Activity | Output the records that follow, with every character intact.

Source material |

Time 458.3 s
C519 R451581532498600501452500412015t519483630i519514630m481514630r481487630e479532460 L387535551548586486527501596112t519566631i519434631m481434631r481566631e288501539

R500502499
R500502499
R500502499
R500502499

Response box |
Time 458.3 s
C519 R451581532498600501452500412015t519483630i519514630m481514630r481487630e479532460 L387535551548586486527501596112t519566631i519434631m481434631r481566631e288501539

R500502499
R500502499
R500502499
R500502499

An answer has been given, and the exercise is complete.